The Post a timely tale of power of the press

The Post a timely tale of power of the press

You're chasing down a big story and inadvertently stumble across another story that may be even bigger. Three-time Academy Award victor Steven Spielberg directed, and the script was co-written by Academy Award victor Josh Singer.

This film about the Washington Post's publishing of "The Pentagon Papers" eventually works, despite Steven Spielberg's penchant for sentiment at the cost of storytelling and history.

The two veteran actors are also supported by an outstanding cast.

Tom Hanks as Ben Bradlee in a scene from "The Post". Daniel Ellsberg (The Americans' Matthew Rhys, who has a great cloak-and-dagger face) has started leaking the report to the New York Times, which gets slapped with an injunction.
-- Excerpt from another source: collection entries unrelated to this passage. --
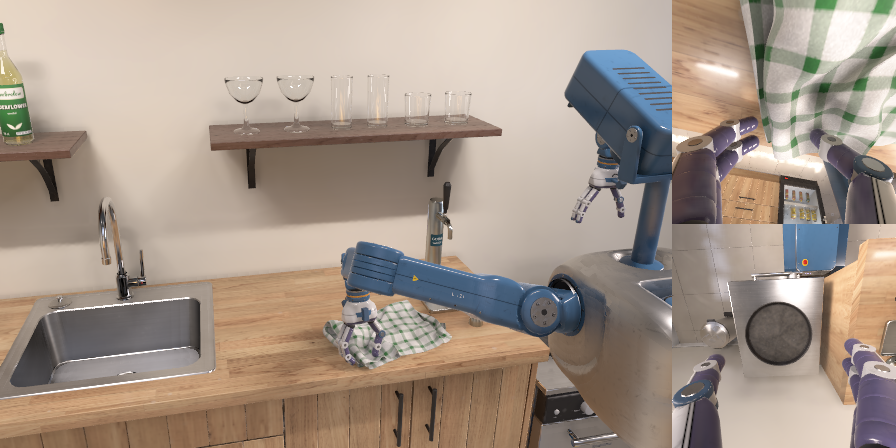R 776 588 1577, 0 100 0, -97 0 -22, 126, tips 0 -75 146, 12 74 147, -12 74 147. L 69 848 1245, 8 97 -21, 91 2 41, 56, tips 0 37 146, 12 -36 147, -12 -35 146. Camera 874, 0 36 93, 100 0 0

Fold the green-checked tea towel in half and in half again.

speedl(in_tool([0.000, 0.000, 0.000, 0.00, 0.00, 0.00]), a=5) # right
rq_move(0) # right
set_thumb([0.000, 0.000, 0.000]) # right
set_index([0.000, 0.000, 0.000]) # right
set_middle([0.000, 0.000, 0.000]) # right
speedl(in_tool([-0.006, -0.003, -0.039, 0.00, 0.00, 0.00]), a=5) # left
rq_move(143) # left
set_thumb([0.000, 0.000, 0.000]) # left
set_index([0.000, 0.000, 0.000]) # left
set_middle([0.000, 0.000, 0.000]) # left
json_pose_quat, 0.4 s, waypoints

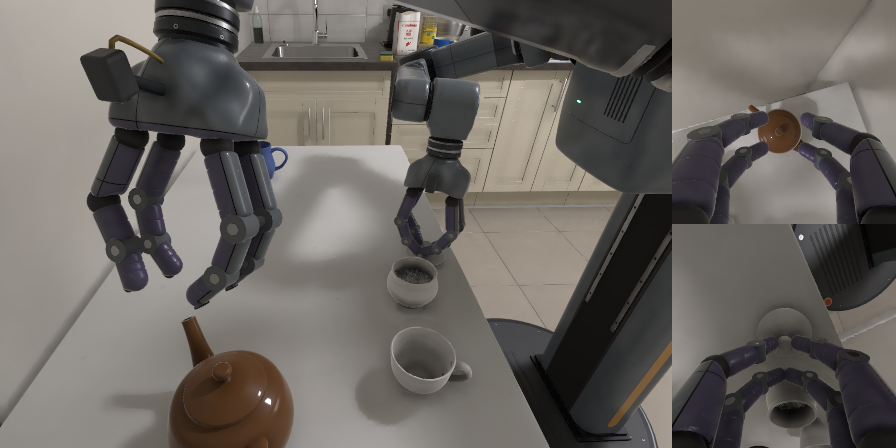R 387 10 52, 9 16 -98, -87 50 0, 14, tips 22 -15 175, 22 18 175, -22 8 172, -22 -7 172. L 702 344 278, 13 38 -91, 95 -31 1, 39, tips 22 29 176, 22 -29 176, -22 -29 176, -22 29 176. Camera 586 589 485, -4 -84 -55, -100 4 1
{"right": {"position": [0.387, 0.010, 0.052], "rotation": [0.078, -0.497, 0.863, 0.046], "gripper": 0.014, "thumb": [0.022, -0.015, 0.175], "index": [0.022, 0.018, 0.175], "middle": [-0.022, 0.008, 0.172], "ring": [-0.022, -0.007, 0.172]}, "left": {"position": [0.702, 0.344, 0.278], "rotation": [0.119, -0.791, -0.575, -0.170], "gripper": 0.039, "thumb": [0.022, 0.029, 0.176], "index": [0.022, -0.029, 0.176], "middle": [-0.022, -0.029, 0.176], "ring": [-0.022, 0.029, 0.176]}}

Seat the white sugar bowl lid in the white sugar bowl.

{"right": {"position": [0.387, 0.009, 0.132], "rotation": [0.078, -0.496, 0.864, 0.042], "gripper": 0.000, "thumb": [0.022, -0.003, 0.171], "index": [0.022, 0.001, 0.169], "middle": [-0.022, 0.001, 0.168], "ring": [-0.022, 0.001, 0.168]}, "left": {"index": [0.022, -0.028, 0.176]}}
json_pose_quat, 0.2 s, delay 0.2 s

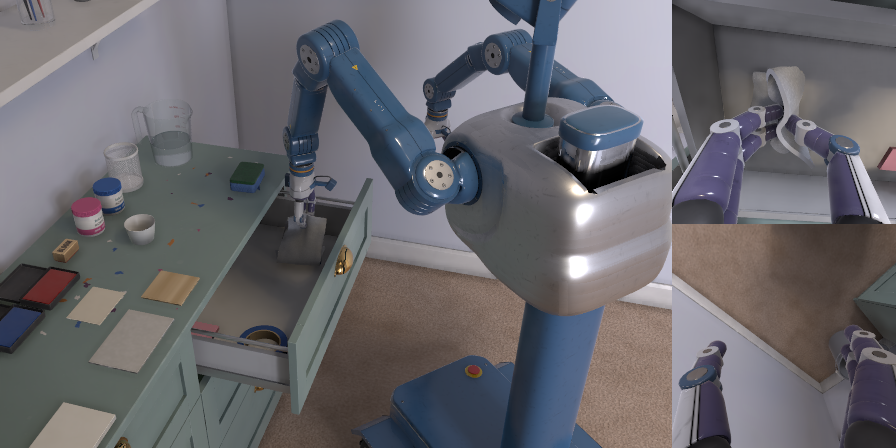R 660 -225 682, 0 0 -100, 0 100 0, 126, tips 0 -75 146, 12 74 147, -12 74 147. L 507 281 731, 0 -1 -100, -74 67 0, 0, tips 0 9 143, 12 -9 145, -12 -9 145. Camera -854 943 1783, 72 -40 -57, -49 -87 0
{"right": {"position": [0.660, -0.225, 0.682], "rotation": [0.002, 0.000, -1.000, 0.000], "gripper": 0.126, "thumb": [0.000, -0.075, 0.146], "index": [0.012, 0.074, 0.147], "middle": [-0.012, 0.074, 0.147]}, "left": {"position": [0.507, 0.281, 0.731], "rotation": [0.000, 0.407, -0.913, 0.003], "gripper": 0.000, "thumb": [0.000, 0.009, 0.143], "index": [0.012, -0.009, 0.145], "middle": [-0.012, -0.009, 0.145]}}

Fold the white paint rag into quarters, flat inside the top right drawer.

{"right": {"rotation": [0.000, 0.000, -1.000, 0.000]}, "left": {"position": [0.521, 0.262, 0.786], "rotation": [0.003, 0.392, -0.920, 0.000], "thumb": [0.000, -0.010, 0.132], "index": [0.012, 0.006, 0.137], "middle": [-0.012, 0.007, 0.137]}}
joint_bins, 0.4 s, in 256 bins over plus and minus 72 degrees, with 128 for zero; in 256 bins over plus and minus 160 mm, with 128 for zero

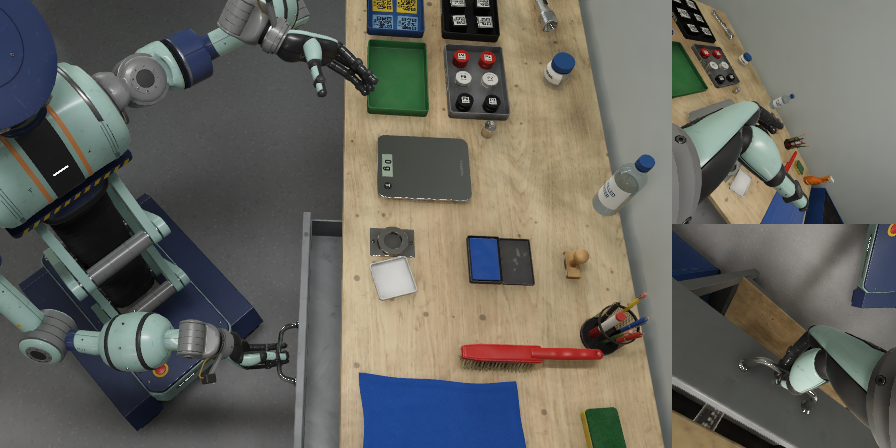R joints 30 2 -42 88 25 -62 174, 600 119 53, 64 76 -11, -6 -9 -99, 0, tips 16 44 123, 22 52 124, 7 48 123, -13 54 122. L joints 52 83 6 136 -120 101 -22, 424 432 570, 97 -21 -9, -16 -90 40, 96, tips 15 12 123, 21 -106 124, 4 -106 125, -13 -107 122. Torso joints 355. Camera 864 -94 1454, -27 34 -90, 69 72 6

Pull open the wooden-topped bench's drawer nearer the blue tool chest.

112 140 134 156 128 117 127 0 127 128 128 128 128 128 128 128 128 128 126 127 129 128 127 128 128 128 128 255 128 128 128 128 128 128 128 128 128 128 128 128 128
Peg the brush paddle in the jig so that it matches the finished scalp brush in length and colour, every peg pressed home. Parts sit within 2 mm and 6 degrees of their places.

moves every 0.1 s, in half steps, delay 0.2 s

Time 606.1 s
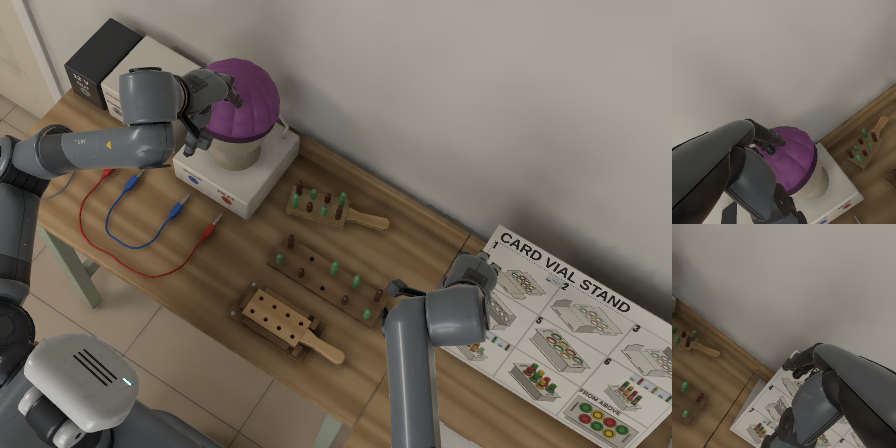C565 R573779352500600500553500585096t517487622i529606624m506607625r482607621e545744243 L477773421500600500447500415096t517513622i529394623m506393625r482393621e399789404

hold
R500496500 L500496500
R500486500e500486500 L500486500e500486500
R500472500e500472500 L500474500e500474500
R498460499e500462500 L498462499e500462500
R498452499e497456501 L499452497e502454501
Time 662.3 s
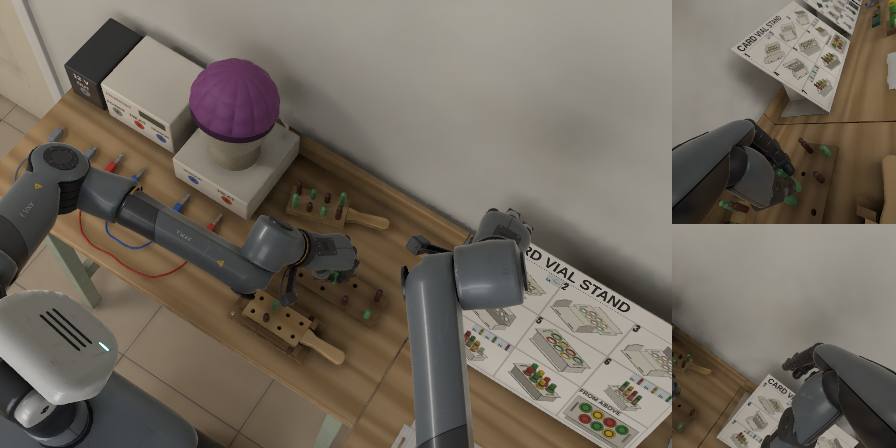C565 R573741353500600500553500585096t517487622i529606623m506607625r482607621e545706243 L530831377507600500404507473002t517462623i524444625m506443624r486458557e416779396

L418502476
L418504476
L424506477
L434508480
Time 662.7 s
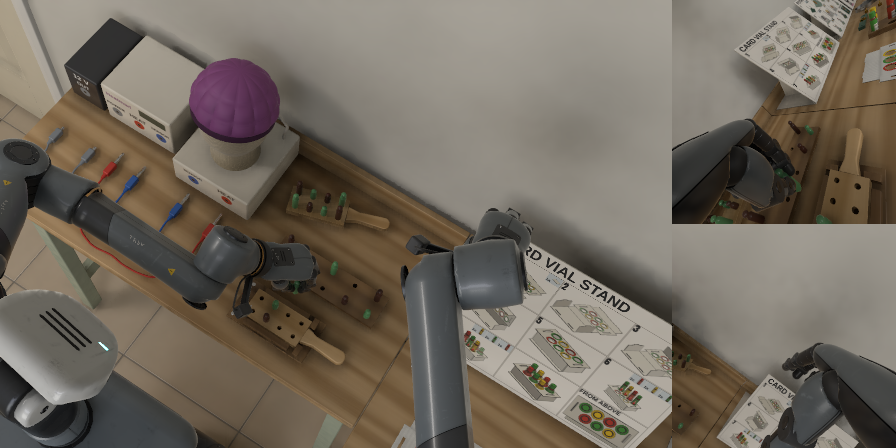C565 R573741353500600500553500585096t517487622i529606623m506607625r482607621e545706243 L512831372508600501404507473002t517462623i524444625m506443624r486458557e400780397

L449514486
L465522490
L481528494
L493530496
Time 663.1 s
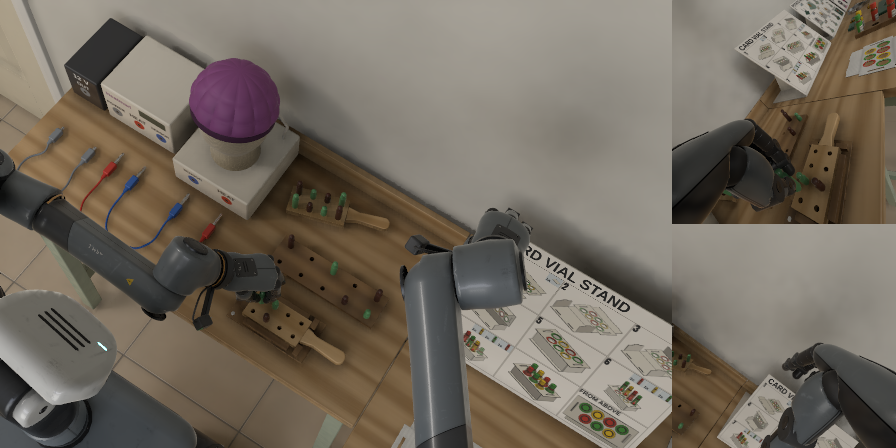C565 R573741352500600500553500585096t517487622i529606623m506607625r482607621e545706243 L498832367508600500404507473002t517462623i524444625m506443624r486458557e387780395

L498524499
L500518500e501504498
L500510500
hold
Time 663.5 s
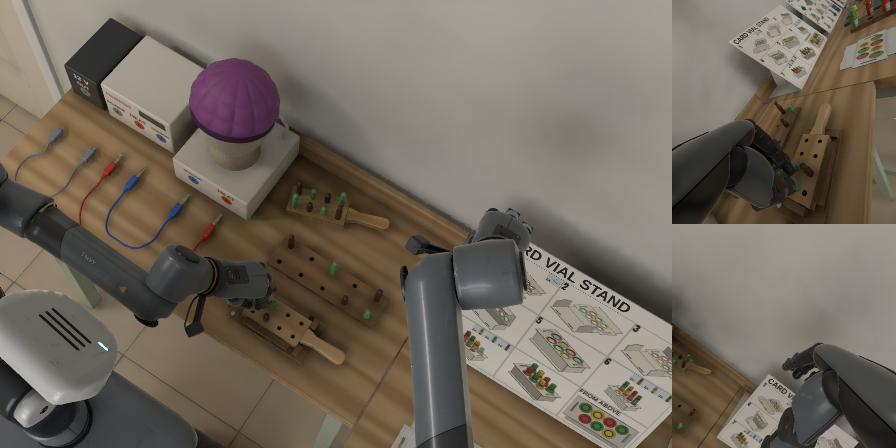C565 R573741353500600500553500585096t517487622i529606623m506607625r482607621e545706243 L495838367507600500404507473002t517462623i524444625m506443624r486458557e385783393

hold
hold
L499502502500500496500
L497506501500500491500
They are documents that prove the United States government has known for years that the war in Vietnam is not winnable and covered that fact up through four presidencies, all the while sending more young men into battle, because losing wars isn't something the U.S. does. When he approaches McNamara he's discussing the war situation with Robert Komer (David Beach). The revelations that the USA government had for years known the Vietnam War was a lost cause set off massive protests. The Post's publisher Katharine Graham (Streep) is in her own battle to be taken seriously by her board and her hard-as-nails editor, Ben Bradlee (Hanks), has to prove he's the right man to lead the paper. Graham was the daughter of one former Post publisher and the widow of another.

What gives the film power in the final act isn't just the newspaper's decision to publish the bombshell details of government lies and failures in the war with Vietnam, but the slow and steady steeling of Post Publisher Katherine Graham. The war was a quagmire with no chance of victory, so Ellsberg blew the whistle, getting the documents into the hands first of a reporter for the New York Times, and subsequently to the Post. When Bradlee assembles reporters to sort pages, you can see the legwork necessary to craft the story. He pursues the story with the purest, strongest force known to journalism - that of the scooped trying to scoop their scooper. But this is more about the growth of the Post from an essentially regional newspaper into a national powerhouse. Graham, the boss, is caught in the middle.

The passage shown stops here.